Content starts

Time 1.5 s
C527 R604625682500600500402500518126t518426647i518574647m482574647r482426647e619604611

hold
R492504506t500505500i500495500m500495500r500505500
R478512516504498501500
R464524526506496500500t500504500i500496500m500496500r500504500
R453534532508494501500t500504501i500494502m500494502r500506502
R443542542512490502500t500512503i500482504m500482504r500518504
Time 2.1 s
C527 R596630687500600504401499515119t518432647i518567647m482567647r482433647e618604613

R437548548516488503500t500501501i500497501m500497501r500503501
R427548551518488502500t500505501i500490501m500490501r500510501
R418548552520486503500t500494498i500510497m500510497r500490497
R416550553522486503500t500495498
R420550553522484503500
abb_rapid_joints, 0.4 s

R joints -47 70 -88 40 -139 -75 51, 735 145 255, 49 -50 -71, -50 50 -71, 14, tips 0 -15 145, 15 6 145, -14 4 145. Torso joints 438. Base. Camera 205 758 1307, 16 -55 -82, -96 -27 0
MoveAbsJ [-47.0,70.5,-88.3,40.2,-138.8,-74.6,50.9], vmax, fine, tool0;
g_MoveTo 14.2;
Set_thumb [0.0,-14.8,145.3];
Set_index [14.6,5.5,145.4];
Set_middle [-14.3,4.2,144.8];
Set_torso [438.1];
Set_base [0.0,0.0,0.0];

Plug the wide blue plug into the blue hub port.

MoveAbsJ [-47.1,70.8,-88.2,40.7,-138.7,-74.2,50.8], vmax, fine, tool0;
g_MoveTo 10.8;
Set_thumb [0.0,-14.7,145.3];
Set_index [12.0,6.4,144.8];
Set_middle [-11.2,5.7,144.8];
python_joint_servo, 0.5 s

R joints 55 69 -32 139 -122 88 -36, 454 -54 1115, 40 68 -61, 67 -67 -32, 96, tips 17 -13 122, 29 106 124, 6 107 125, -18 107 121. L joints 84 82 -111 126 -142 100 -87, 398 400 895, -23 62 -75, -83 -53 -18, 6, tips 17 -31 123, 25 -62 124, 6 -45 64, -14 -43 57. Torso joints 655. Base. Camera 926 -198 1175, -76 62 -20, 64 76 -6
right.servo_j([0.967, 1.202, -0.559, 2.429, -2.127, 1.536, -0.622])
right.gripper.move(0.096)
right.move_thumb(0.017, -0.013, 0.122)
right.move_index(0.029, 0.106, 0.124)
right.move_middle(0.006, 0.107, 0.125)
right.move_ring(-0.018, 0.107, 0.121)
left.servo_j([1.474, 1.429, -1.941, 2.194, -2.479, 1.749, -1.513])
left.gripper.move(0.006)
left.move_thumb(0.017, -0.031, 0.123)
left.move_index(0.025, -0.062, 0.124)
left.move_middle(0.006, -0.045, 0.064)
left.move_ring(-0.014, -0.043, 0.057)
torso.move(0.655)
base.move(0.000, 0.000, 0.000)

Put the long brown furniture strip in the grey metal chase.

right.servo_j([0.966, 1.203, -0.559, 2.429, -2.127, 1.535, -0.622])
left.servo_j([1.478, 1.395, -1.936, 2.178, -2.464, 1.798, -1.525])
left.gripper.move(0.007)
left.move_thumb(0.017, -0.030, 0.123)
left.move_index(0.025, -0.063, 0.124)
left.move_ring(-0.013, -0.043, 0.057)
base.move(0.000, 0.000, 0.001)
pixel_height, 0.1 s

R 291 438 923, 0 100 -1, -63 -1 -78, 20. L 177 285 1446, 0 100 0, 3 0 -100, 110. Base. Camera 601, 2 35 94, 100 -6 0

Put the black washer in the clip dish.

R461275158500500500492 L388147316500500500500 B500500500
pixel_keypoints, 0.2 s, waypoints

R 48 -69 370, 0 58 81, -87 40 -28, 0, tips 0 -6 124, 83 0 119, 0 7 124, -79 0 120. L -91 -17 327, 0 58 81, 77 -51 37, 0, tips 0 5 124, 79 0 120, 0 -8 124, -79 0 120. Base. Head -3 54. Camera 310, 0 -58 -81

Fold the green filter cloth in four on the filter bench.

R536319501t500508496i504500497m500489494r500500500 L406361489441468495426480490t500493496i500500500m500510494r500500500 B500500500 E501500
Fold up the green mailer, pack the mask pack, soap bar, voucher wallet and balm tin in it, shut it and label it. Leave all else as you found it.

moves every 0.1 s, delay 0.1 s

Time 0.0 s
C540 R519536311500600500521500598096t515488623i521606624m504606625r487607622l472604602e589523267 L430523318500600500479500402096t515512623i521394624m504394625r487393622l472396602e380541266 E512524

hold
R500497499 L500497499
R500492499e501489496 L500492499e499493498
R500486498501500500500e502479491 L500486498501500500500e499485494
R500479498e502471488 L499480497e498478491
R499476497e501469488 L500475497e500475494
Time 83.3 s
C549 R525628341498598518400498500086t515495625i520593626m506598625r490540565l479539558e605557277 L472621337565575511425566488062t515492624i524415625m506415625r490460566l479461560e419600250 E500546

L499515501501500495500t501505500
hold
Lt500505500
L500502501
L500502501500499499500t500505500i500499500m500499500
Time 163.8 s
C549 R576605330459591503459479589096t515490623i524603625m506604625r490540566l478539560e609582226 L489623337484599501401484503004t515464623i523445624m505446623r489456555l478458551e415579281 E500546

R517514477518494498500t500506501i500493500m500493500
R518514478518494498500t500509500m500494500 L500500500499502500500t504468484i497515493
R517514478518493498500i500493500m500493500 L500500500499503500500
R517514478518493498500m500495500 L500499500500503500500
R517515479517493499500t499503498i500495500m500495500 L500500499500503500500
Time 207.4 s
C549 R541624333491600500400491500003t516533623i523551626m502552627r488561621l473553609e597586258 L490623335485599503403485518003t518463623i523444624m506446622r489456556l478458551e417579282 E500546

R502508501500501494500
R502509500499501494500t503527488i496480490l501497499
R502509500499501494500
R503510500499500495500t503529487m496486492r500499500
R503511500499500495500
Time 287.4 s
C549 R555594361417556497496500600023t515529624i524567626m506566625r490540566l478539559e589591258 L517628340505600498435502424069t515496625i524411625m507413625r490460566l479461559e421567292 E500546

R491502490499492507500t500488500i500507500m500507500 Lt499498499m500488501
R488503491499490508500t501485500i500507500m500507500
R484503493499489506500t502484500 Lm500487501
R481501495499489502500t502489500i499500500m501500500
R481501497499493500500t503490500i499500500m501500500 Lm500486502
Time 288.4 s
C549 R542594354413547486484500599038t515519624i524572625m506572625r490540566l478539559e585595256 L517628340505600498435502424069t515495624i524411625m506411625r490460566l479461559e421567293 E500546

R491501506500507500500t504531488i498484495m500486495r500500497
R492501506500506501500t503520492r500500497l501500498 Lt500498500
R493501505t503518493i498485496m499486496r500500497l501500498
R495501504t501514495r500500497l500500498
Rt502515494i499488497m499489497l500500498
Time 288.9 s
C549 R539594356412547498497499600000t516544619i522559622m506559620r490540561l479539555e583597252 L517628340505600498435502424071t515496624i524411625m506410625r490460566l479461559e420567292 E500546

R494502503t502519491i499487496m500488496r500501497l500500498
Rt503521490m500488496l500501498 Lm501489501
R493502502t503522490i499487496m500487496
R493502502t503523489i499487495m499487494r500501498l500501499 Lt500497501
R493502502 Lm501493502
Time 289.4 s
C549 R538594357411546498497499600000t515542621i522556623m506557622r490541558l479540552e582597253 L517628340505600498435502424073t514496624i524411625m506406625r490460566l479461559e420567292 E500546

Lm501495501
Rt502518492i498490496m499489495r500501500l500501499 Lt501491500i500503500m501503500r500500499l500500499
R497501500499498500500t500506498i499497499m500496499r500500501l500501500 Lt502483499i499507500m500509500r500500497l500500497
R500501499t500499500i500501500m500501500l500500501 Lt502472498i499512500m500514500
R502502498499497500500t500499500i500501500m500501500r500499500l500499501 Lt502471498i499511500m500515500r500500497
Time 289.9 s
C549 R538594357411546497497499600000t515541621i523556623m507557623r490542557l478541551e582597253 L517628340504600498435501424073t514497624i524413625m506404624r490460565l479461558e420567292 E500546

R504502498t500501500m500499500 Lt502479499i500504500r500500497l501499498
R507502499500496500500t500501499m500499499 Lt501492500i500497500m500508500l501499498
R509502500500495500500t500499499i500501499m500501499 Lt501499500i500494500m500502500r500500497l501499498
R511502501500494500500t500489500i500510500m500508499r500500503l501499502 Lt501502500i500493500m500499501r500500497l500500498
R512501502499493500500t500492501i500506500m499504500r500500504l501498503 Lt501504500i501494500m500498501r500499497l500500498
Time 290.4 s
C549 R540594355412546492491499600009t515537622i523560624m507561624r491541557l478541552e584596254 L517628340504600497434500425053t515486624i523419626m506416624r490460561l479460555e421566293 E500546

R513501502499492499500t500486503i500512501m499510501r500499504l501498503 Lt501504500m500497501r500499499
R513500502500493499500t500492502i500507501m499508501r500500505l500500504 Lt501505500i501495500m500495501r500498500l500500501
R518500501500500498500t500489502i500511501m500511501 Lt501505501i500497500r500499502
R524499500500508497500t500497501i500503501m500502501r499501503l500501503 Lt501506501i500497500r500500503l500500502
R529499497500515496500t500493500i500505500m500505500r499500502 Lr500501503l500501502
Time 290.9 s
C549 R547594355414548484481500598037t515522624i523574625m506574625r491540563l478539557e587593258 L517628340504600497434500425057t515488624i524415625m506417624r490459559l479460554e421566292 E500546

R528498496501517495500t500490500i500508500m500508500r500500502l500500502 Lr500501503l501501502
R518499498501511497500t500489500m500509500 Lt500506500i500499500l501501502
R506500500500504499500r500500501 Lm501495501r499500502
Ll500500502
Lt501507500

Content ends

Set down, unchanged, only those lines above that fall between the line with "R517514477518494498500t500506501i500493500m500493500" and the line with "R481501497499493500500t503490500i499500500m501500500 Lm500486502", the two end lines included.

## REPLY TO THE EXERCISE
R517514477518494498500t500506501i500493500m500493500
R518514478518494498500t500509500m500494500 L500500500499502500500t504468484i497515493
R517514478518493498500i500493500m500493500 L500500500499503500500
R517514478518493498500m500495500 L500499500500503500500
R517515479517493499500t499503498i500495500m500495500 L500500499500503500500
Time 207.4 s
C549 R541624333491600500400491500003t516533623i523551626m502552627r488561621l473553609e597586258 L490623335485599503403485518003t518463623i523444624m506446622r489456556l478458551e417579282 E500546

R502508501500501494500
R502509500499501494500t503527488i496480490l501497499
R502509500499501494500
R503510500499500495500t503529487m496486492r500499500
R503511500499500495500
Time 287.4 s
C549 R555594361417556497496500600023t515529624i524567626m506566625r490540566l478539559e589591258 L517628340505600498435502424069t515496625i524411625m507413625r490460566l479461559e421567292 E500546

R491502490499492507500t500488500i500507500m500507500 Lt499498499m500488501
R488503491499490508500t501485500i500507500m500507500
R484503493499489506500t502484500 Lm500487501
R481501495499489502500t502489500i499500500m501500500
R481501497499493500500t503490500i499500500m501500500 Lm500486502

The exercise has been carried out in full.